Очень удивила меня одна малообщительная старушка. Она была физически сохранной и намеренно избегала компании тяжелобольных людей. Засиживалась допоздна на скамеечке в больничном сквере, отстраняясь от насущных проблем. Но как-то раз город накрыла непогода, и плановый моцион сорвался. Наша палата надолго оказалась в полном составе.
Когда по стёклам монотонно забарабанил первый весенний дождь, ходячие и лежачие дамы потеряли словоохотливость и попрятались под тёплые одеяла от холода и сырости, проникающих в широкие оконные щели.
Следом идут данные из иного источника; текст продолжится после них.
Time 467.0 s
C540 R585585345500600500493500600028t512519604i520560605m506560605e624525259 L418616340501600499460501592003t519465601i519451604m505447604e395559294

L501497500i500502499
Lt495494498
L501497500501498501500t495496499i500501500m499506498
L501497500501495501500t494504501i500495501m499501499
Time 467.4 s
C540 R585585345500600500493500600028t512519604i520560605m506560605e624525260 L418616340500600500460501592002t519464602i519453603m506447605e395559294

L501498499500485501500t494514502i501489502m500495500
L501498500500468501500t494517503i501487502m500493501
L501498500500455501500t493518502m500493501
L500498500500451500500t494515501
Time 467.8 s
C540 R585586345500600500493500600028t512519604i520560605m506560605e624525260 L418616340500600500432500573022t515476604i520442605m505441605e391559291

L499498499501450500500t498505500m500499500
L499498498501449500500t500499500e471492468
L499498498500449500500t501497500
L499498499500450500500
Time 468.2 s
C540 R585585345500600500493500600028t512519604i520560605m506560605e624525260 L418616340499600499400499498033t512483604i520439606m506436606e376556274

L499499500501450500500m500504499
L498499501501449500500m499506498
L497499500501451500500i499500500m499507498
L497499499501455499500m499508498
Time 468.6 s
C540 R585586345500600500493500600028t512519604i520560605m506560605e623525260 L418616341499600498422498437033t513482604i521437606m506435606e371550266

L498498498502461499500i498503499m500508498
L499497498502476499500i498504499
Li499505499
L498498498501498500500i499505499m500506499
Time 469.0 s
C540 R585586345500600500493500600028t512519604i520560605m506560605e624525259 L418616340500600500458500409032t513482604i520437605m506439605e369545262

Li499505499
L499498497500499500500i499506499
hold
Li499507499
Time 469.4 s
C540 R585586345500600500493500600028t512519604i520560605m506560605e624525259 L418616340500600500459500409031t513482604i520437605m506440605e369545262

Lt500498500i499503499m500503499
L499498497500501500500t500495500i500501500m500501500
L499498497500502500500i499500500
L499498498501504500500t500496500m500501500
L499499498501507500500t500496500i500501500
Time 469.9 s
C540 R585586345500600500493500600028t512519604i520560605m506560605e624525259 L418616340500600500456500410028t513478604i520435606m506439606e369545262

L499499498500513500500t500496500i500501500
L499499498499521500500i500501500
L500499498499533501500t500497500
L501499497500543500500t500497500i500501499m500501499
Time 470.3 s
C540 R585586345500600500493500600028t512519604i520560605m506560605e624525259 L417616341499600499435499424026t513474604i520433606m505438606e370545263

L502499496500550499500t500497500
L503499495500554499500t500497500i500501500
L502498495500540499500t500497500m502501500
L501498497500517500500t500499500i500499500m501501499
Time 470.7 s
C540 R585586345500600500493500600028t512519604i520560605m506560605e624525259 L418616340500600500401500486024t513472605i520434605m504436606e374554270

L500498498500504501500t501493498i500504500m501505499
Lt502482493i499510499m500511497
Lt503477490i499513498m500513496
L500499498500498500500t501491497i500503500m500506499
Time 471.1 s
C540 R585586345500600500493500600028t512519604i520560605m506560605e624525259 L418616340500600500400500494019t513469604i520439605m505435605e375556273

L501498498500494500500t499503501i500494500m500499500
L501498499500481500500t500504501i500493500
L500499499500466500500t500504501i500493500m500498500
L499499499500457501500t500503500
Наползающая снаружи чернота разом захлестнула надежды на исцеление. В мрачной непривычной тишине все погрузились в личные переживания. Не было сил вытаскивать друг друга из разбухающей тоски. Затянувшееся молчание повисло в воздухе недобрым знаком.
Смягчила гнетущую атмосферу нелюдимая пожилая женщина. Она напрягла скрипучий голос и без предисловий начала читать стихи. Я растерялась от неожиданности, безликий полумрак вдруг наполнился нежным дыханием жизни и любви. Мы вслушивались в чувственные интонации прекрасных строк. Поэзия невидимым щитом оградила больничный мирок от заоконной слякоти, вслед за огоньками ночников вспыхнули искорки веры в уставших душах. Упадническое настроение рассыпалось, чистые и мудрые слова медленно вытягивали нас из тёмного потока страданий.
Эрудированная бабушка Маргарита Васильевна умело удерживала интерес немногочисленных слушателей. В прошлом она преподавала литературу, потому сохранила в памяти несметное количество стихов и рассказов. Полуночные литературные чтения скоро вошли в привычку.
Мы засыпали с правильными мыслями и просыпались в добром расположении духа. Лучшего начала дня для больного человека не придумаешь. Для здорового тоже. Важность словесной поддержки я оценила в полной мере. Опасаясь её потерять, после выписки престарелой интеллигентки перехватила творческую инициативу. Поэтические вечера, похожие на театр одного актёра, успешно продолжились.
Я пробовала улыбаться и очень хотела поправиться. Настрой перед операцией был спокойным и немножко лиричным: непременно выберусь! Не все пути пройдены, не всё сделано и сказано.
К моему исцелению приложил руку лучший нейрохирург больницы. Сомнений в его знаниях, умениях, опыте не было, я почти боготворила спасителя – он мог вернуть нормальную жизнь. Одной не справиться.
В то прозрачно-серое утро весенняя мелкоснежная зябкость слилась с прохладой и белизной операционного стола. Потом над головой, словно размноженное солнце, вспыхнула ослепляющая гроздь круглых ламп. От них приятно веяло теплом. Медленно погружаясь в наркоз, я однозначно отвечала на вопросы анестезиолога и вскользь думала о горячем чае с шоколадкой. До ожидаемой белой полосы оставалось чуть-чуть.